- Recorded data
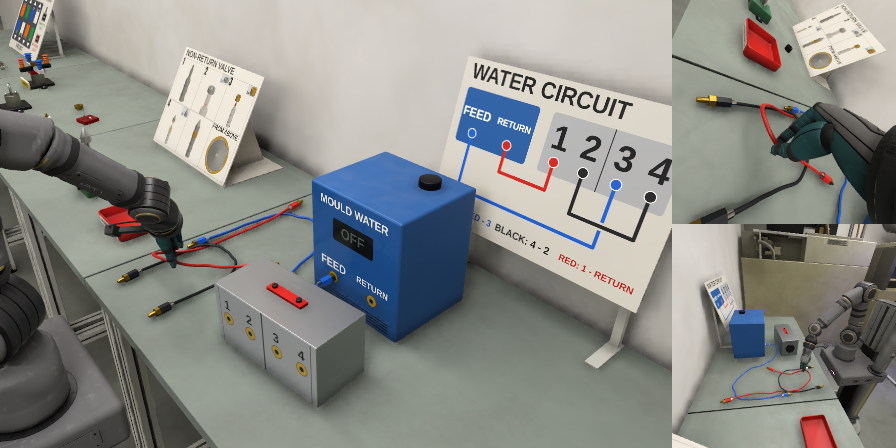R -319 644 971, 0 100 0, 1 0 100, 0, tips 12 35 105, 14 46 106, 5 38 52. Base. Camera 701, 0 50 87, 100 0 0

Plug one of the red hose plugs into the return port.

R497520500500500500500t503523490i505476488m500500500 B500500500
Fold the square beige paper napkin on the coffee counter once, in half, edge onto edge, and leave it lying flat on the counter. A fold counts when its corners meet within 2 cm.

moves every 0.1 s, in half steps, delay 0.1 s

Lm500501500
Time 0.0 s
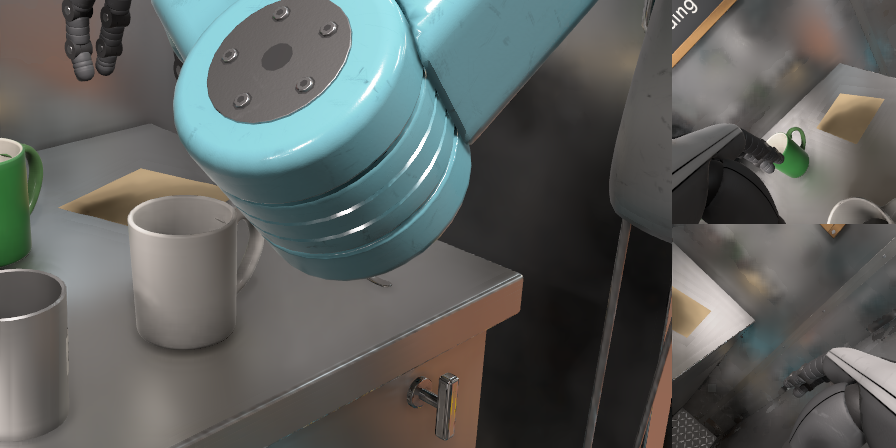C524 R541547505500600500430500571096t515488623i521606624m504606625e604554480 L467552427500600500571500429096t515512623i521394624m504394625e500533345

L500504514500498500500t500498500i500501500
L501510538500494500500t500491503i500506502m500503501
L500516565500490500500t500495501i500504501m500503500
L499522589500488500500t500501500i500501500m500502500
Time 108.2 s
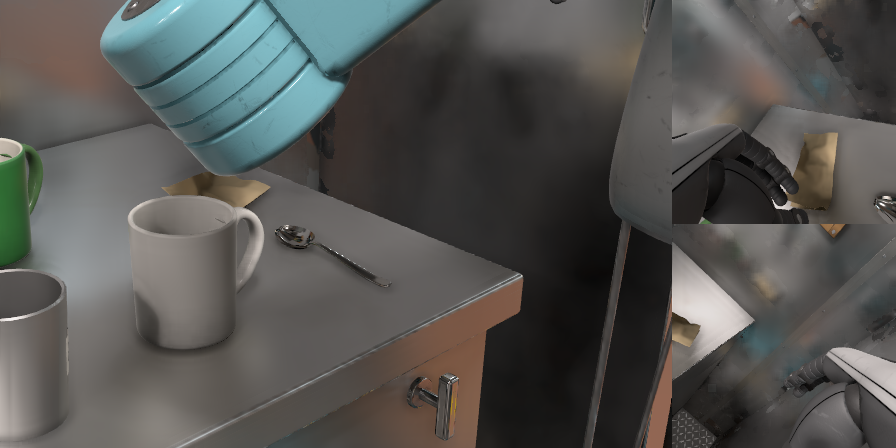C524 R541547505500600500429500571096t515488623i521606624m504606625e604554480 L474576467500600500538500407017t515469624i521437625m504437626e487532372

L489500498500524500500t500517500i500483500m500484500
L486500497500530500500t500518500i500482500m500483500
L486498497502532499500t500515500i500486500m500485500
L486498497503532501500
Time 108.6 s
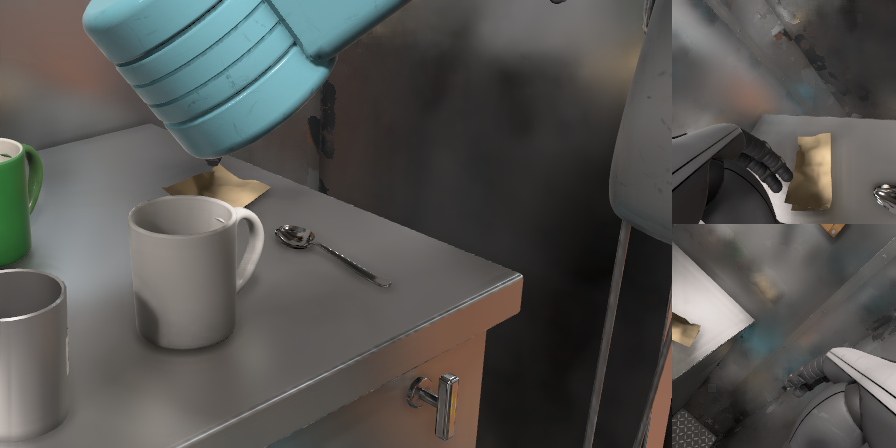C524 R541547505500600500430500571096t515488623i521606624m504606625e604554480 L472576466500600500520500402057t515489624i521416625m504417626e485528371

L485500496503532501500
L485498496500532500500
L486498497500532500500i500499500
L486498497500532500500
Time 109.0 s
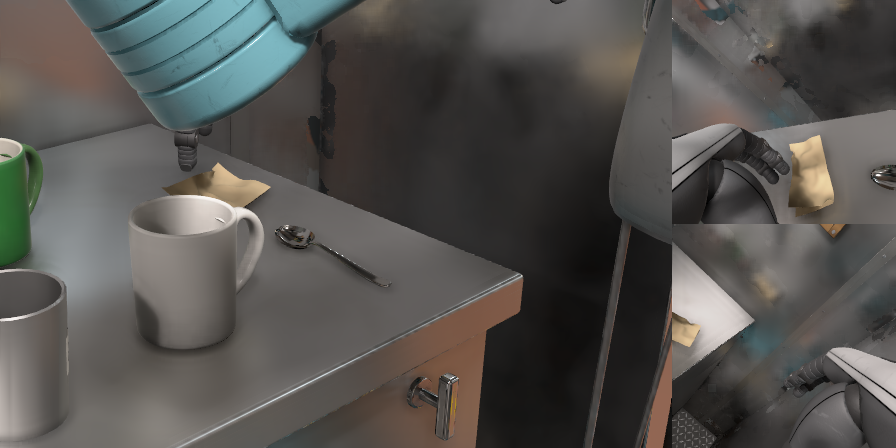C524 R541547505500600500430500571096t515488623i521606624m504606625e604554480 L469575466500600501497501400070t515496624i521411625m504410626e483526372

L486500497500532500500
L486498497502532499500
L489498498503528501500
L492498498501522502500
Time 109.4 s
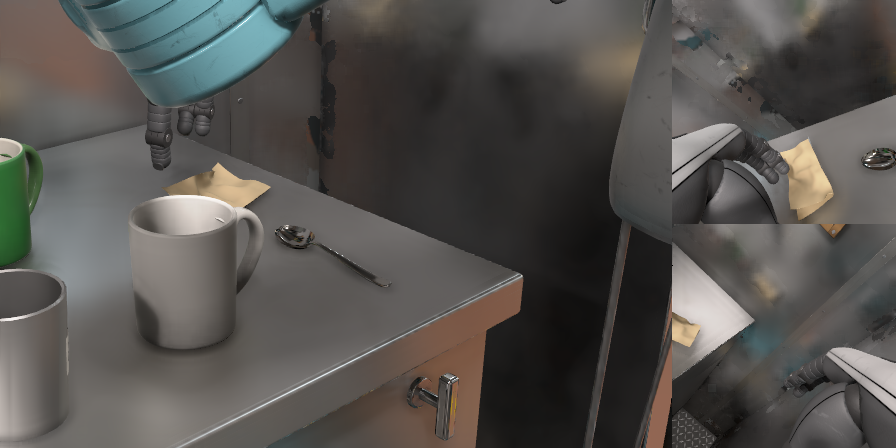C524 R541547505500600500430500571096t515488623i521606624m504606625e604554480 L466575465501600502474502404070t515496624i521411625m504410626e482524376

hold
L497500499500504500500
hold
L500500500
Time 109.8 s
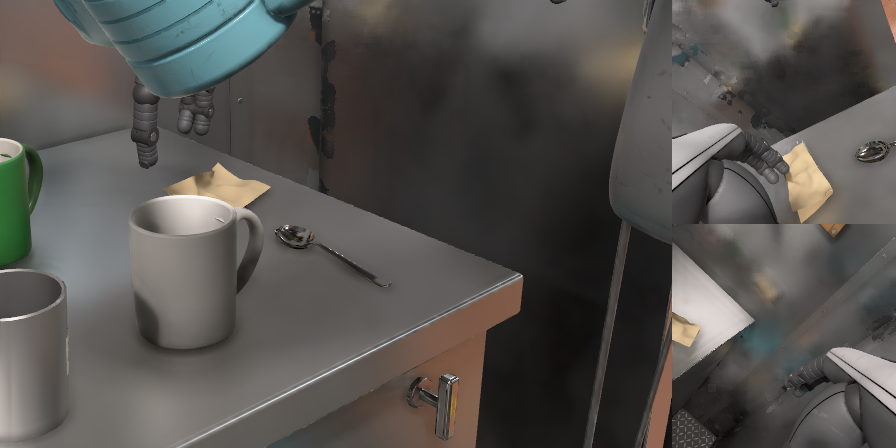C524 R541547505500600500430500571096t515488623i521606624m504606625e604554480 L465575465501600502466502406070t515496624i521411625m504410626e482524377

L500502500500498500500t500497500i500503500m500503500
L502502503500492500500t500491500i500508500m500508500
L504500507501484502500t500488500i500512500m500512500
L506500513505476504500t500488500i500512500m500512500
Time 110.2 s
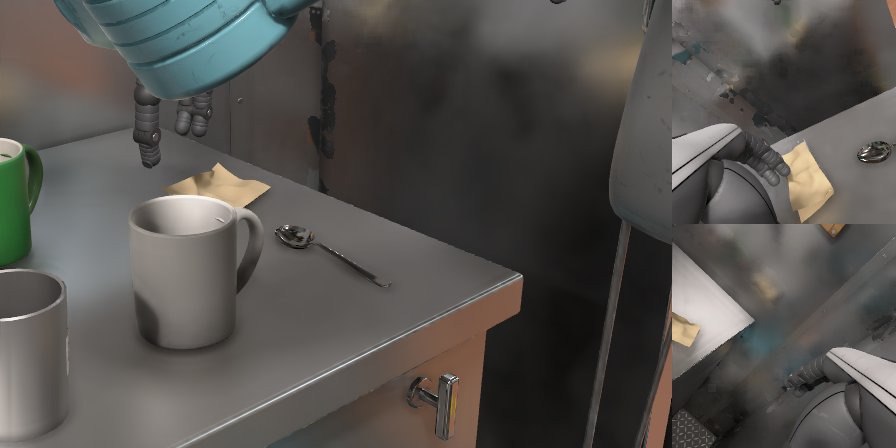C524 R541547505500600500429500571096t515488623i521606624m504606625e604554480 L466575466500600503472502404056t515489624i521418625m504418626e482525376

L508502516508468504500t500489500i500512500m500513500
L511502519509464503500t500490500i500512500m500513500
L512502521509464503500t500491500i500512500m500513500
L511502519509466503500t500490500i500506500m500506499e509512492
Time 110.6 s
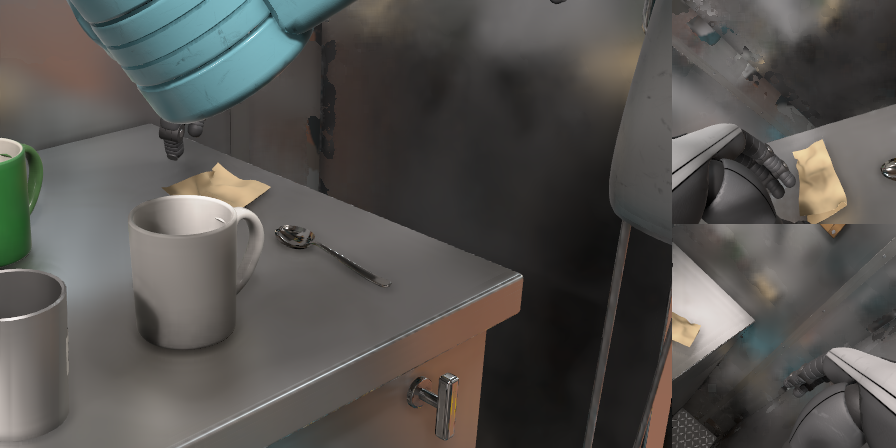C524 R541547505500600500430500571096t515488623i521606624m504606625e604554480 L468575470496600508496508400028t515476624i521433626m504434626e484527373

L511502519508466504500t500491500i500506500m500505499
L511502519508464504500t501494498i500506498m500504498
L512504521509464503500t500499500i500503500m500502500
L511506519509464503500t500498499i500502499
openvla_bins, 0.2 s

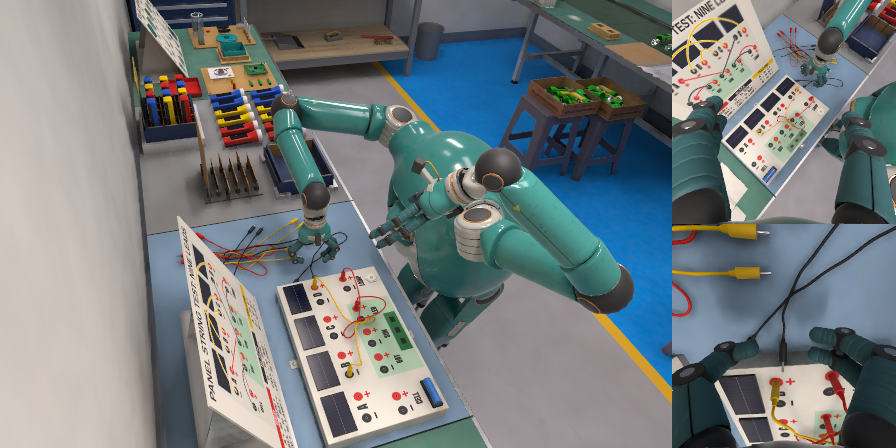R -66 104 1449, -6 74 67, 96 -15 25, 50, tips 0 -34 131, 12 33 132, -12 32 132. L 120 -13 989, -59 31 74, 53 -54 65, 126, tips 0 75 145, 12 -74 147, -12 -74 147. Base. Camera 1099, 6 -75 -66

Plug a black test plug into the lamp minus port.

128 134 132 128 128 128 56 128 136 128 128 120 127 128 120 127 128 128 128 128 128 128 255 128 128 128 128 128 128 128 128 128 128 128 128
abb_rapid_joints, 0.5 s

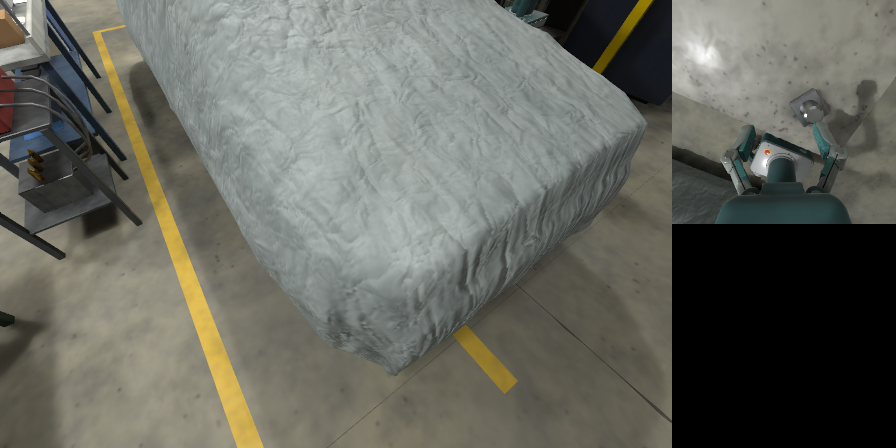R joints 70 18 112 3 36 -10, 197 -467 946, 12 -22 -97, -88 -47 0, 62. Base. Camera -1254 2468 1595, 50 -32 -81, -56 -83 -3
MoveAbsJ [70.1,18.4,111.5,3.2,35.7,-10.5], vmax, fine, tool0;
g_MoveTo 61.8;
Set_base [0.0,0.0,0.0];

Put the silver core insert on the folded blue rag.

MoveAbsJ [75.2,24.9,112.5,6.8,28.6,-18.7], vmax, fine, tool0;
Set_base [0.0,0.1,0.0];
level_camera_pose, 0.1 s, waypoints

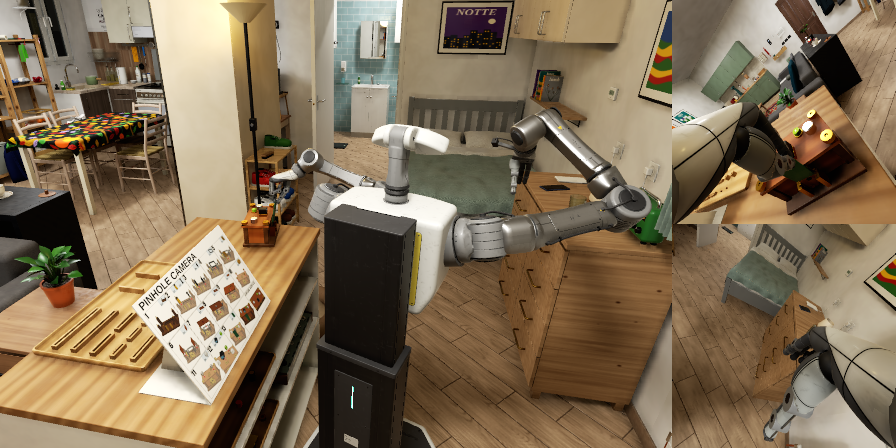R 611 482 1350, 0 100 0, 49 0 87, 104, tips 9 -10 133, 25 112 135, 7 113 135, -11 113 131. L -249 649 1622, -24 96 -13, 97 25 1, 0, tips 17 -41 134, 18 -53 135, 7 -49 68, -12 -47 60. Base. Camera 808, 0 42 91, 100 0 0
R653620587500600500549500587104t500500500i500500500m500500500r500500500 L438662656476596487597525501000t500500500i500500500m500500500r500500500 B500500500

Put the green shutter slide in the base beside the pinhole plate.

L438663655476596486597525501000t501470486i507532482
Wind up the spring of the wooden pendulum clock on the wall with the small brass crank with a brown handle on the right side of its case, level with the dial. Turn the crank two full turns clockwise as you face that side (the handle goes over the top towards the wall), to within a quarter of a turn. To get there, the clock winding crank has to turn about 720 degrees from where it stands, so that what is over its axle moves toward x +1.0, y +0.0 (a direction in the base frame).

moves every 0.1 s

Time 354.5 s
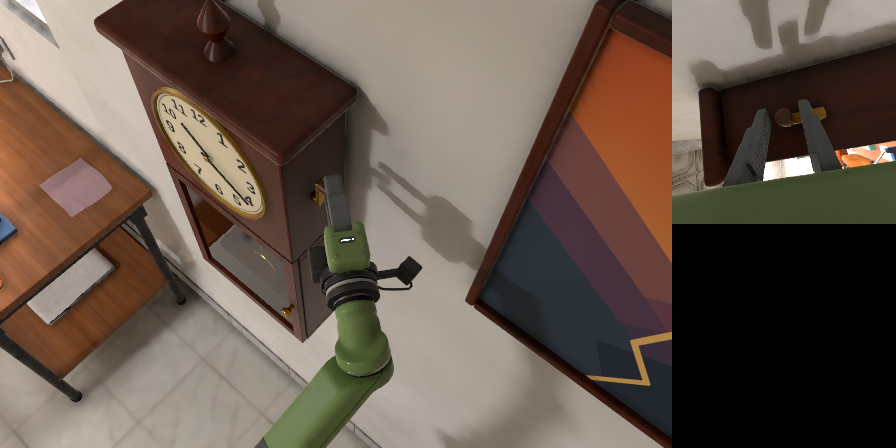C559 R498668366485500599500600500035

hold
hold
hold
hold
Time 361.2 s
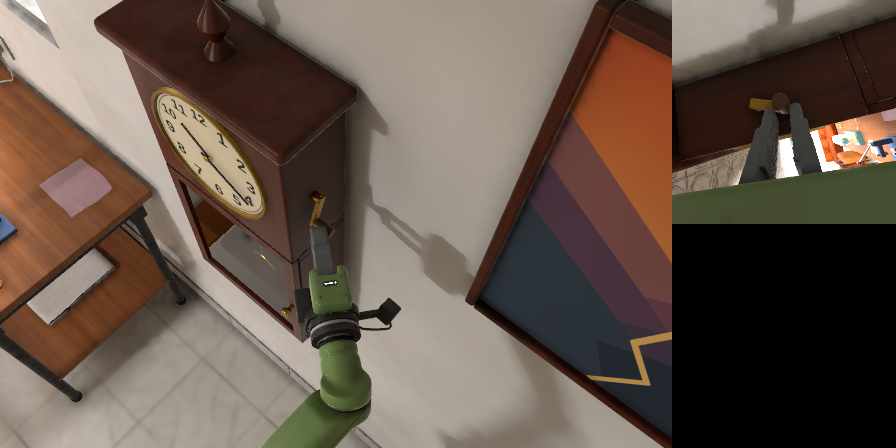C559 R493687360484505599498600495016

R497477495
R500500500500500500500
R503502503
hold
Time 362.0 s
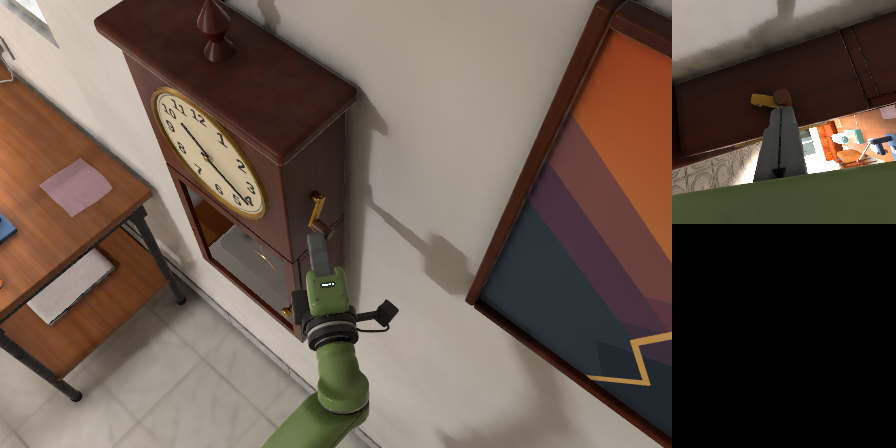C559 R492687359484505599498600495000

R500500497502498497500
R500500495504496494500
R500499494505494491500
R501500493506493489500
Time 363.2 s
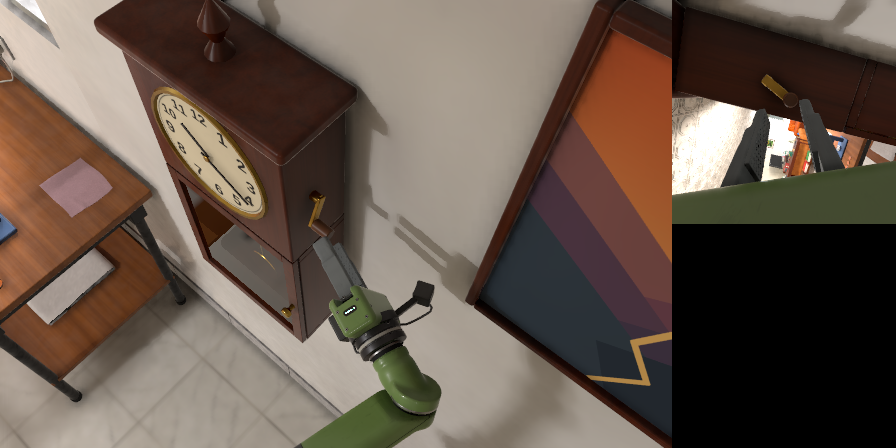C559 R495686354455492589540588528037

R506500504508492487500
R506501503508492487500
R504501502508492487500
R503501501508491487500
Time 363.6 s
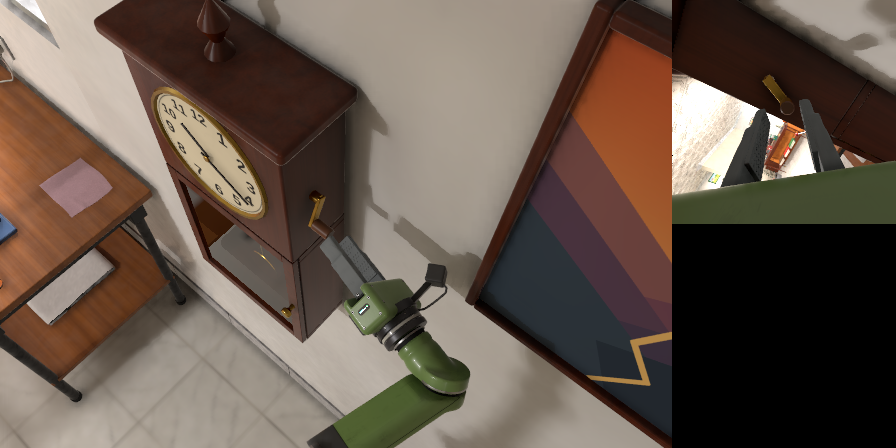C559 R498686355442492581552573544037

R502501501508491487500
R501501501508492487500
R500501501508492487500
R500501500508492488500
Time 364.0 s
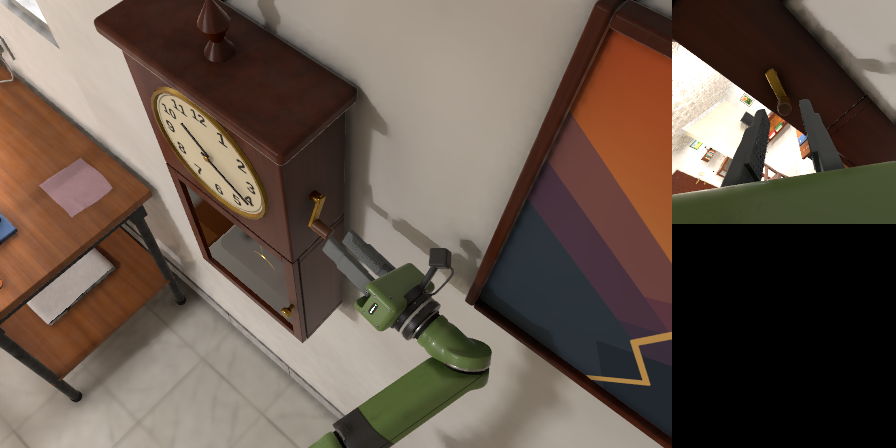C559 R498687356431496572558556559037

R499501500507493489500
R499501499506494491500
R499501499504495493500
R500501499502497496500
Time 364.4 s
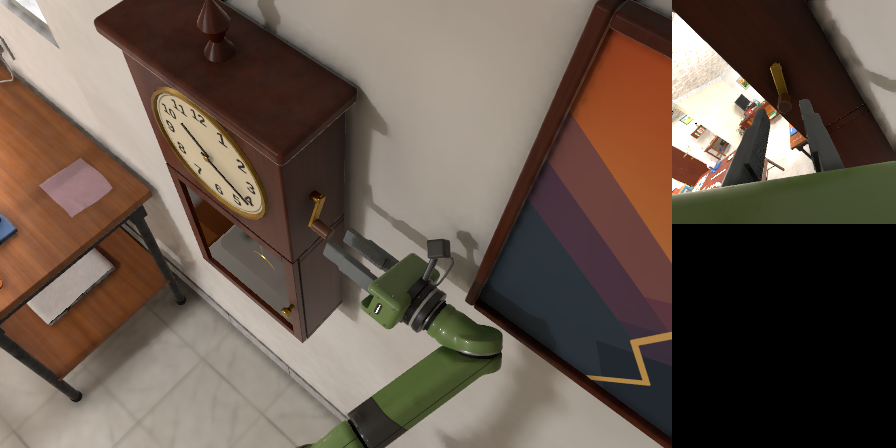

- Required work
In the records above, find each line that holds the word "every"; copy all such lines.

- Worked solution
moves every 0.1 s, in half steps, delay 0.1 s
moves every 0.1 s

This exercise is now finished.